Le nouveau khalife de Damas, Omar, fils d’Abd-alazyz, s’étant fait instruire de l’état des choses, choisit, pour remédier à ces maux, Alsamah, qui s’était fait remarquer en Espagne par son zèle et ses talens. Alsamah, également célèbre comme administrateur et comme guerrier, était chargé de rétablir l’ordre dans les finances et de donner satisfaction aux troupes. En effet, des terres considérables, provenant des dernières conquêtes, leur furent distribuées, et le reste des biens fut confié à des hommes intègres qui devaient en verser le revenu dans le trésor public. Alsamah avait de plus ordre de faire un recensement exact des pays subjugués, et d’en indiquer la population respective et les ressources[40].

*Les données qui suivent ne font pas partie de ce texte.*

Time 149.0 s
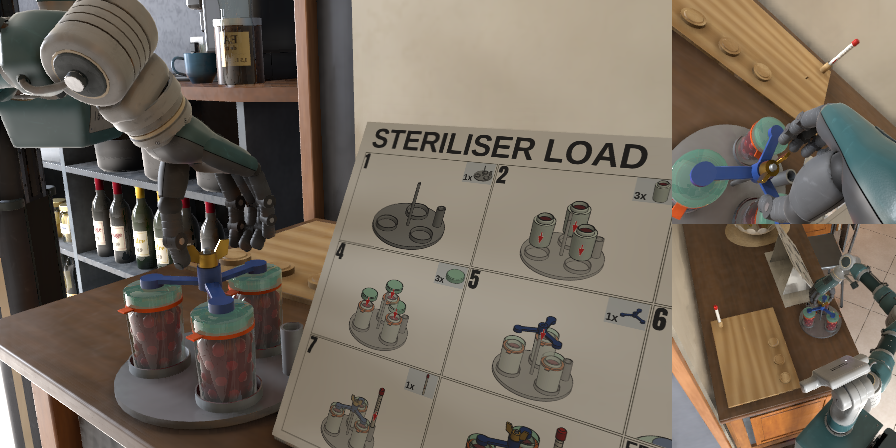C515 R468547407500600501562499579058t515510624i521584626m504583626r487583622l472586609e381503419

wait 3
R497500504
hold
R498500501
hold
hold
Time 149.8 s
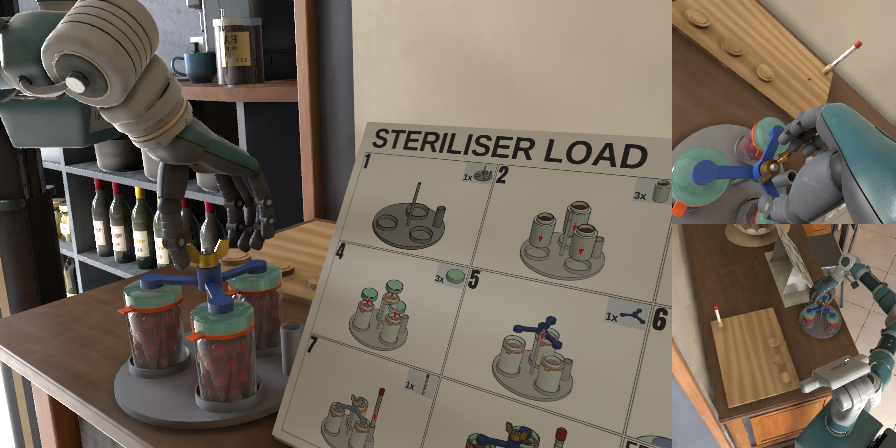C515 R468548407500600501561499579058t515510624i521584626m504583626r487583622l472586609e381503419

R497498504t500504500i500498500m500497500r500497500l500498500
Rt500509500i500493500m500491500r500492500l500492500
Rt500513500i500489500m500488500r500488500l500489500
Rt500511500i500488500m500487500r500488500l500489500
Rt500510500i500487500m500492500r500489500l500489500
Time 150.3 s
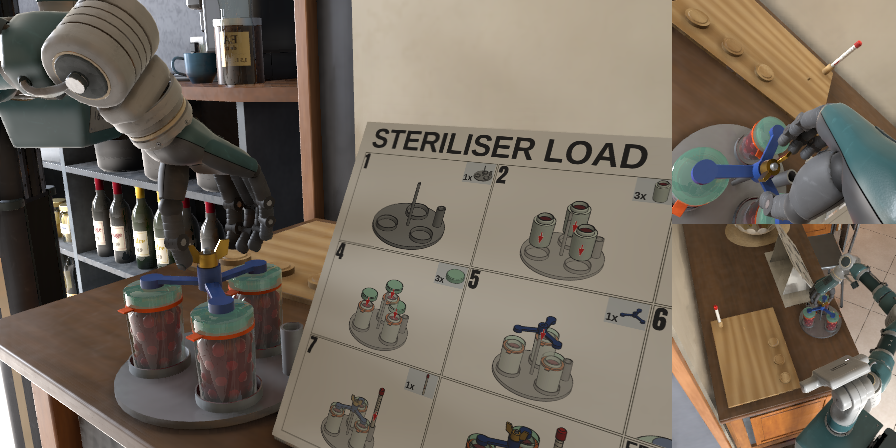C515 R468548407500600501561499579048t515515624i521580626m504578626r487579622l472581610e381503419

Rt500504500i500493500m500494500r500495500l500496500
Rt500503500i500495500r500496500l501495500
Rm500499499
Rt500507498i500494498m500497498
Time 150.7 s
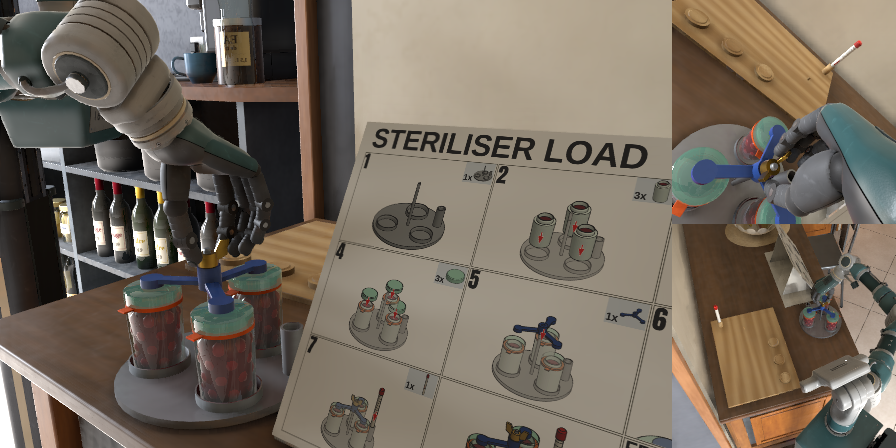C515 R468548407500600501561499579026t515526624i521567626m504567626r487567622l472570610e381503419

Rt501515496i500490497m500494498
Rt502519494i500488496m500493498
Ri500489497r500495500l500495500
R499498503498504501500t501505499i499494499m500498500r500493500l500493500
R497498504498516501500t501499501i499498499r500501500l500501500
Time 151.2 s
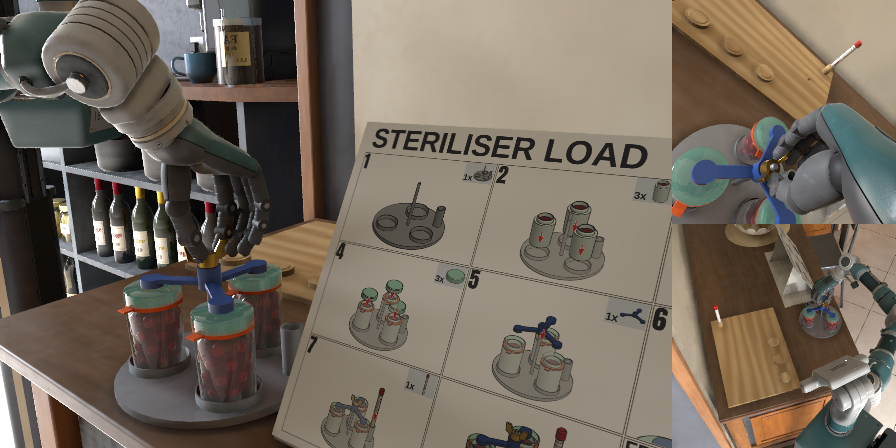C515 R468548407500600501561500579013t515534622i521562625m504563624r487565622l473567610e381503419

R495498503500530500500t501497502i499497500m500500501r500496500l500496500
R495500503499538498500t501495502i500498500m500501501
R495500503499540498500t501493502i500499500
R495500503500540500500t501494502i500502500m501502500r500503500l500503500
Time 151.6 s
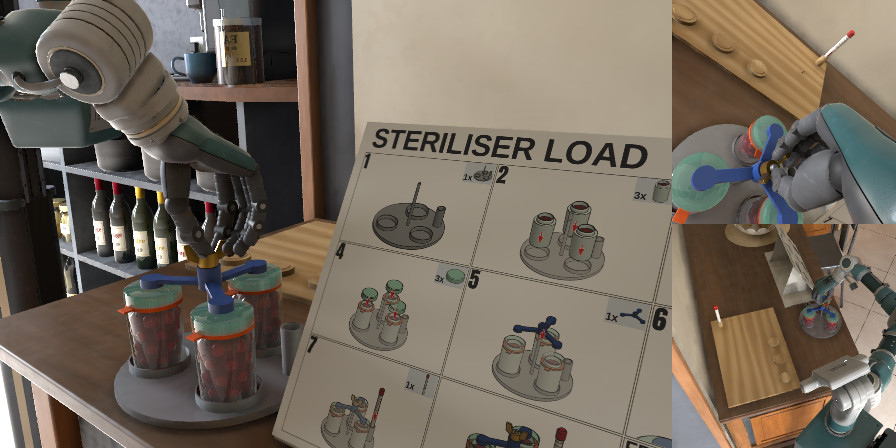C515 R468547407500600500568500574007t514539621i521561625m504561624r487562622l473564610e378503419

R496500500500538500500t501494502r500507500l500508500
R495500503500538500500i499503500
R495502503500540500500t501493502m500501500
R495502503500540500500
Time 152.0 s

Le khalife, qui était très-pieux, et qui s’effrayait du grand nombre de personnes restées fidèles à leur ancienne religion, aurait voulu qu’on forçât tous les chrétiens de l’Espagne et de la Septimanie à quitter leur patrie, et à venir dans le centre de l’empire, où leur présence n’inspirerait pas les mêmes craintes. Alsamah rassura le prince, en disant que le nombre des nouveaux musulmans s’accroissait chaque jour, et que bientôt l’Espagne ne reconnaîtrait plus d’autres lois que celle de Mahomet. Les auteurs arabes, de qui nous empruntons ce récit, et qui écrivaient à une époque où les chrétiens, descendus de leurs montagnes, avaient commencé à se répandre dans les provinces méridionales de l’Espagne, déplorent la faiblesse d’Alsamah, et regrettent que la pensée du khalife n’eût pas été mise à exécution[41].

Enfin Alsamah avait ordre de ranimer parmi les guerriers le zèle contre les chrétiens un peu refroidi, depuis que tant d’ambitions étaient parvenues à se satisfaire. Il devait présenter la guerre sacrée comme l’action la plus agréable à Dieu, comme la source de toutes les faveurs célestes en cette vie et en l’autre.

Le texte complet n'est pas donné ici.